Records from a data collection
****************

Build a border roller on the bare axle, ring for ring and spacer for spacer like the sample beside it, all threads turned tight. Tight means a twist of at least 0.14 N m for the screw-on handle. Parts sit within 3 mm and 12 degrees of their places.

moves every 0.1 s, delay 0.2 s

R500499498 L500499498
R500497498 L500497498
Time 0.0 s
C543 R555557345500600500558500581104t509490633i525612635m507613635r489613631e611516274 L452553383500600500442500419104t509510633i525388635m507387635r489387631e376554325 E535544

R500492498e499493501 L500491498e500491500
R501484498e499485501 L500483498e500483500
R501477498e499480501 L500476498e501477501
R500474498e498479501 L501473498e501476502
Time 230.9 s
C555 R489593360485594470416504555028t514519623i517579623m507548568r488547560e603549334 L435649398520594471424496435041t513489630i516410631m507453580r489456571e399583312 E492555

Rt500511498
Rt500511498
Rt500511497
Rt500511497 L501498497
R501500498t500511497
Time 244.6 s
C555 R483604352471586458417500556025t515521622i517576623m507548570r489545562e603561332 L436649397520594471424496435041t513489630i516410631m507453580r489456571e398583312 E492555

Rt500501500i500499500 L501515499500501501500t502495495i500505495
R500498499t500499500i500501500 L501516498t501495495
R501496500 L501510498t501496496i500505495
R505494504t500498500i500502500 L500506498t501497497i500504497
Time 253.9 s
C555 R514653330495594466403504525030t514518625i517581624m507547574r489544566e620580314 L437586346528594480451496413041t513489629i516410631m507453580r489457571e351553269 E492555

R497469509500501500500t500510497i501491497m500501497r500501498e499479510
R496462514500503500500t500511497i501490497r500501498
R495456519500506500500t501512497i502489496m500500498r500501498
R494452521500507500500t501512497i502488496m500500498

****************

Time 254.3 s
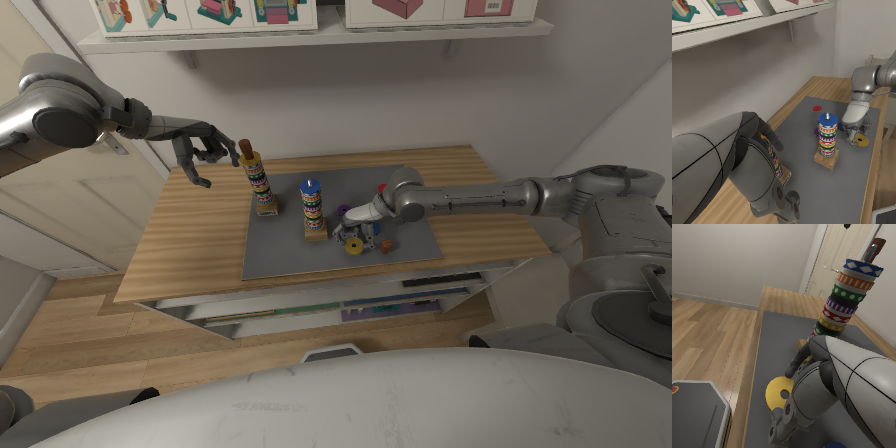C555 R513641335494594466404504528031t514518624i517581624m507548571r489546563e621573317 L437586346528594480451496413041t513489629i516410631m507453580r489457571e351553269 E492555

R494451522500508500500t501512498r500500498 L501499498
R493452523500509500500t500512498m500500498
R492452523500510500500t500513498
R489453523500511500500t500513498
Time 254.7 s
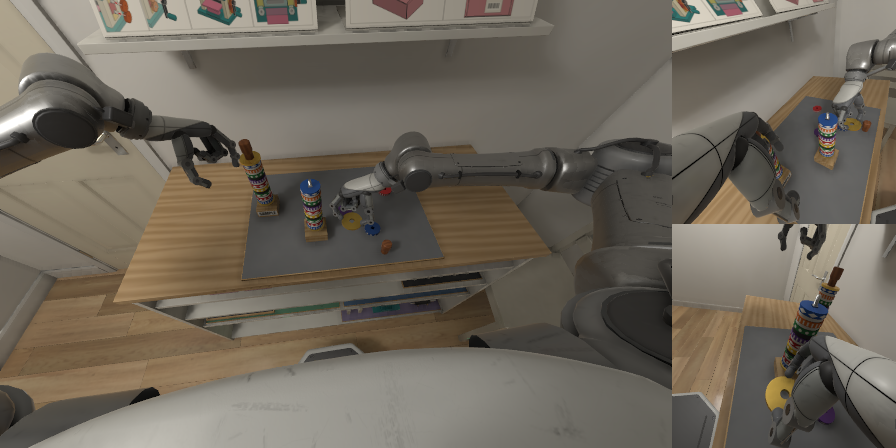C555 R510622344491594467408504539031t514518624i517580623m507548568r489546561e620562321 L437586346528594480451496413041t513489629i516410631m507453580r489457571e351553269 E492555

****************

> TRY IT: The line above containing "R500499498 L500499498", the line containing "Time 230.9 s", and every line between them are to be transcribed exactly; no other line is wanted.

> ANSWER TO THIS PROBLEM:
R500499498 L500499498
R500497498 L500497498
Time 0.0 s
C543 R555557345500600500558500581104t509490633i525612635m507613635r489613631e611516274 L452553383500600500442500419104t509510633i525388635m507387635r489387631e376554325 E535544

R500492498e499493501 L500491498e500491500
R501484498e499485501 L500483498e500483500
R501477498e499480501 L500476498e501477501
R500474498e498479501 L501473498e501476502
Time 230.9 s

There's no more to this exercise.